If some of the subtests use module BTFs through ksyms, they will cause
bpf_prog to take a refcount on bpf_testmod module, which will prevent it from
successfully unloading. Module's refcnt is decremented when bpf_prog is freed,
which generally happens in RCU callback.
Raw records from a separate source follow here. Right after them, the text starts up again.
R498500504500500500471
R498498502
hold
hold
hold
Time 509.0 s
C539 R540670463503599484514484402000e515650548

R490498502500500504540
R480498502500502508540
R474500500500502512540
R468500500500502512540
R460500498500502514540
So reuse kernel_sync_rcu(), so far
utilized by map-in-map selftest, to wait a bit before attempting to unload
bpf_testmod.

Fixes: 9f7fa225894c ("selftests/bpf: Add bpf_testmod kernel module for testing")
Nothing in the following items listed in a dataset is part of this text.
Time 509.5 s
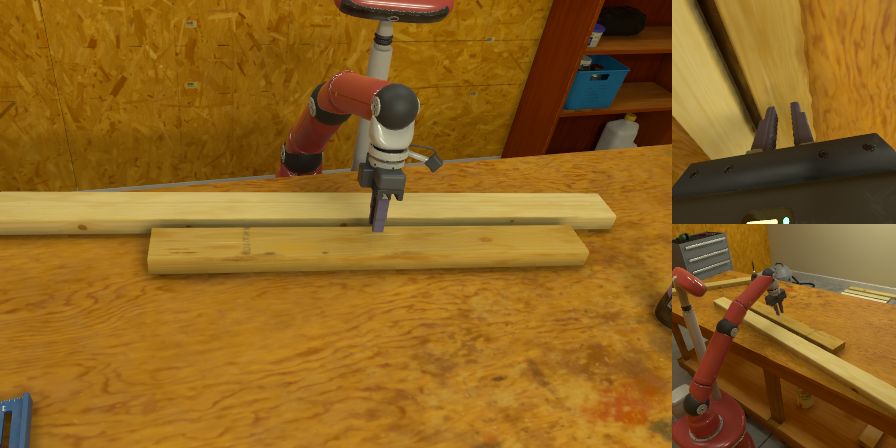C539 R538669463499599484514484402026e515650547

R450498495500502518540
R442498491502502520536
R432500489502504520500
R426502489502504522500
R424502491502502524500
Signed-off-by: Andrii Nakryiko <andrii@kernel.org>
---
 .../selftests/bpf/prog_tests/btf_map_in_map.c | 33 ---------------
 tools/testing/selftests/bpf/test_progs.c      | 40 +++++++++++++++++++
 tools/testing/selftests/bpf/test_progs.h      |  1 +
 3 files changed, 41 insertions(+), 33 deletions(-)
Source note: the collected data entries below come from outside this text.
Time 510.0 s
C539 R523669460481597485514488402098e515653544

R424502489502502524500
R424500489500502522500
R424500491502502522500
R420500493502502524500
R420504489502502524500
diff --git a/tools/testing/selftests/bpf/prog_tests/btf_map_in_map.c b/tools/testing/selftests/bpf/prog_tests/btf_map_in_map.c
index 76ebe4c250f1..eb90a6b8850d 100644
--- a/tools/testing/selftests/bpf/prog_tests/btf_map_in_map.c
+++ b/tools/testing/selftests/bpf/prog_tests/btf_map_in_map.c
@@ -20,39 +20,6 @@ static __u32 bpf_map_id(struct bpf_map *map)
 	return info.id;
 }
 
-/*
- * Trigger synchronize_rcu() in kernel.
- *
- * ARRAY_OF_MAPS/HASH_OF_MAPS lookup/update operations trigger synchronize_rcu()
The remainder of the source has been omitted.